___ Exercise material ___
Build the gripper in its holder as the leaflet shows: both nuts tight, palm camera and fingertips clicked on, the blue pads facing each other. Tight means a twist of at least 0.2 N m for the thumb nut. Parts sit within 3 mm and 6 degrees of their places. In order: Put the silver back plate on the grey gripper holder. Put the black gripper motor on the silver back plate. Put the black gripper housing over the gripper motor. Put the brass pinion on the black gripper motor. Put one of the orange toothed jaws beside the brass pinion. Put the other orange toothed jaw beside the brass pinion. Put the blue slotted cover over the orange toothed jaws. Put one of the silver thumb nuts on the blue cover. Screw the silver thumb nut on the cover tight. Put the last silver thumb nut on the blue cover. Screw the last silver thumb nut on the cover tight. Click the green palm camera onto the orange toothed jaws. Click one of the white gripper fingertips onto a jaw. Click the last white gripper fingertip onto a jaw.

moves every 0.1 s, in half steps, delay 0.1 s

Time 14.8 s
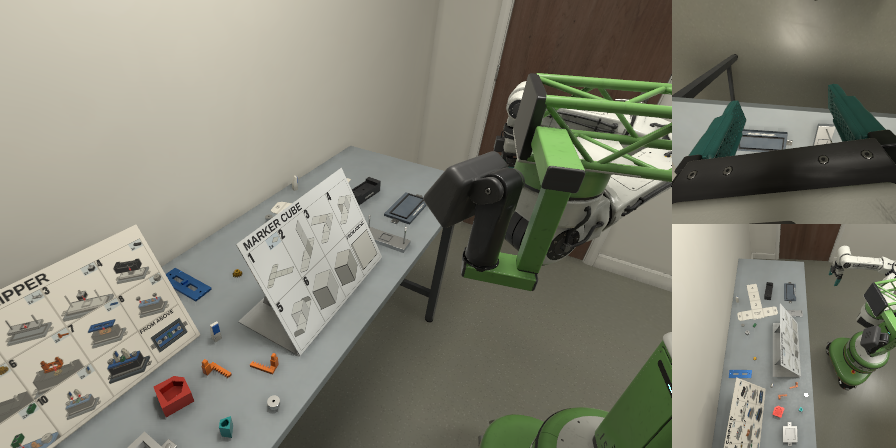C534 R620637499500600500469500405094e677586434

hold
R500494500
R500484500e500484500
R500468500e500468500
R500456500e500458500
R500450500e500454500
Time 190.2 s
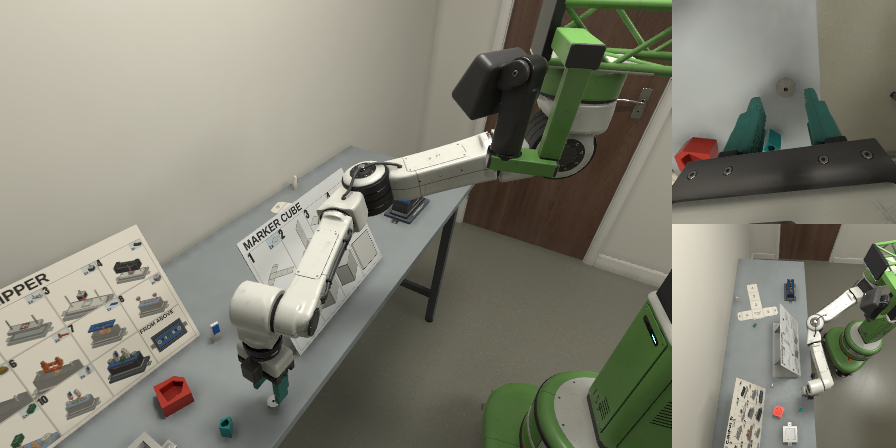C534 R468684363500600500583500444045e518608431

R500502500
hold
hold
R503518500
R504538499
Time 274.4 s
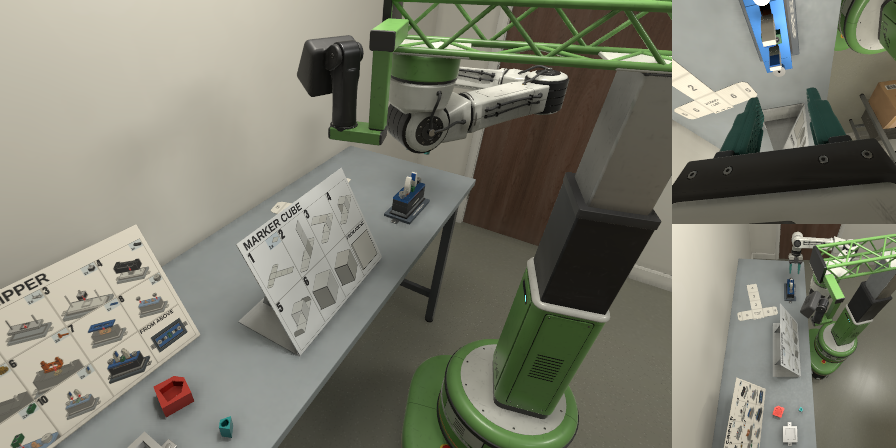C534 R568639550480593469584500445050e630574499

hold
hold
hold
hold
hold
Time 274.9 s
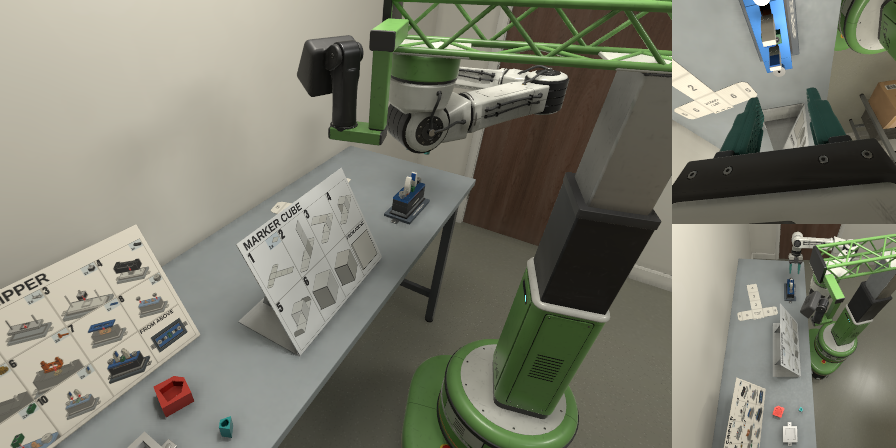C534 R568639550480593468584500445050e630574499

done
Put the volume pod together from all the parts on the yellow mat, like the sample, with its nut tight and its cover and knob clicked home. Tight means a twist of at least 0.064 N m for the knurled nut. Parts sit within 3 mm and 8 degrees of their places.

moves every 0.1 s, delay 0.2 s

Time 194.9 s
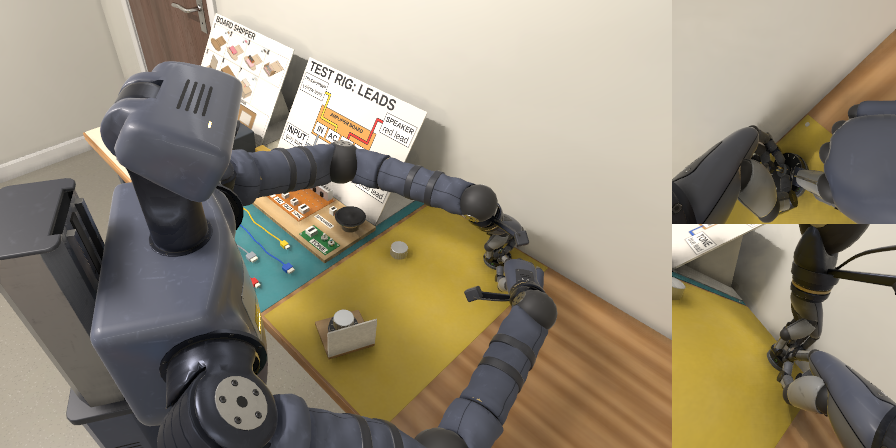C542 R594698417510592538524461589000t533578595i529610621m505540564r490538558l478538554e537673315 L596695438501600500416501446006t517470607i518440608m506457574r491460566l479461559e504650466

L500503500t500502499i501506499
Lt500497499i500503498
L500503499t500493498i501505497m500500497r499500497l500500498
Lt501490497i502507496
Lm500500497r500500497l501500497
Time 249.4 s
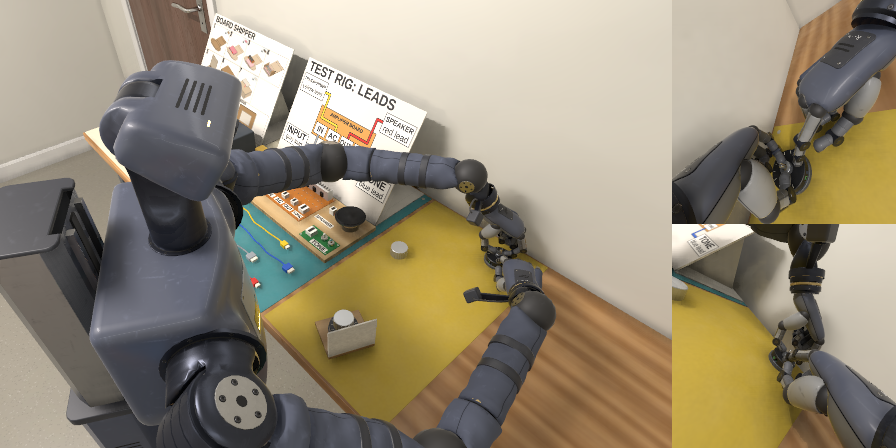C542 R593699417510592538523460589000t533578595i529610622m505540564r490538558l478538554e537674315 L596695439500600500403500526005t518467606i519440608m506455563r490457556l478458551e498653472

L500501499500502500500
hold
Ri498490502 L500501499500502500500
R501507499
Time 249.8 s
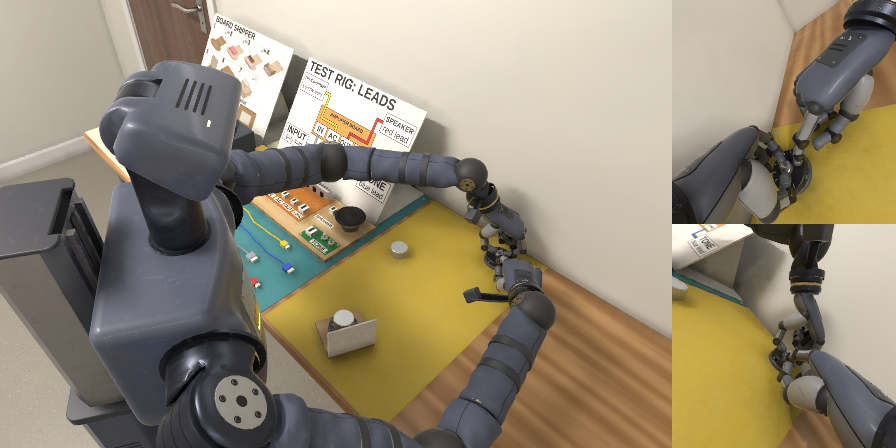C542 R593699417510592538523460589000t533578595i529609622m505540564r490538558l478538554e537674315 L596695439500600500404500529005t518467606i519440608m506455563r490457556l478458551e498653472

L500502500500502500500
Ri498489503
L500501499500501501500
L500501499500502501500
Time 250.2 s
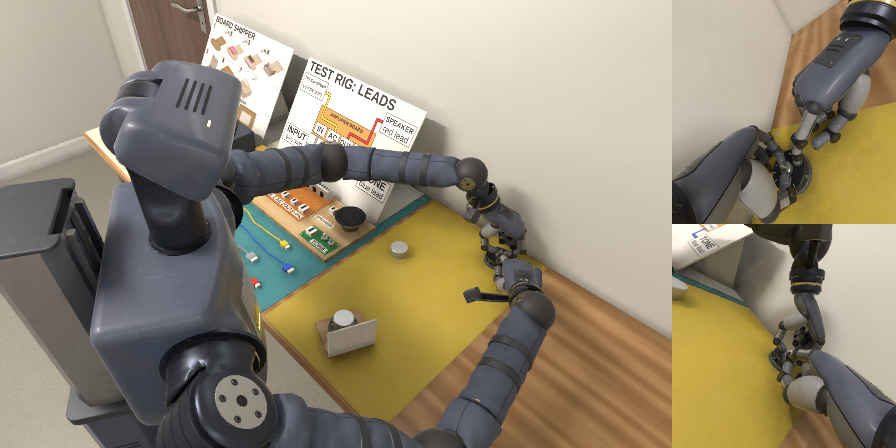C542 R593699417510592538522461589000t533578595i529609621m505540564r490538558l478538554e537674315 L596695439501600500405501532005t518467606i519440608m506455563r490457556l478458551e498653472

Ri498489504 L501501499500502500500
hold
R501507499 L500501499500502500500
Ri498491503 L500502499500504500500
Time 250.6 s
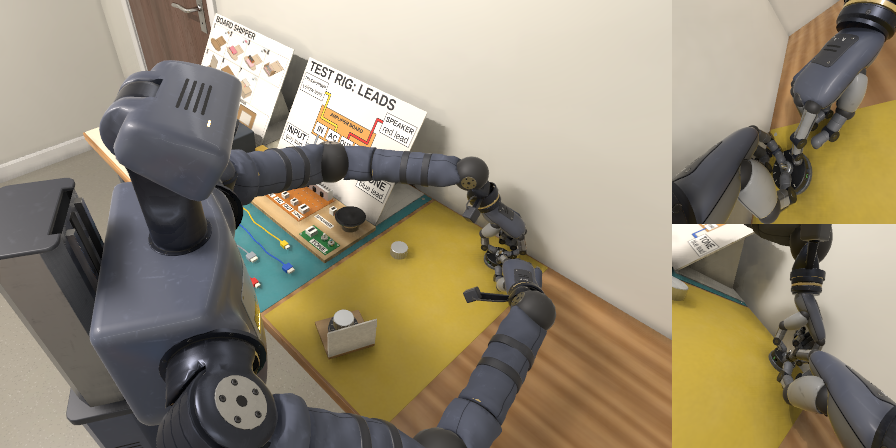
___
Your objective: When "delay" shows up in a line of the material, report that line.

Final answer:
moves every 0.1 s, in half steps, delay 0.1 s
moves every 0.1 s, delay 0.2 s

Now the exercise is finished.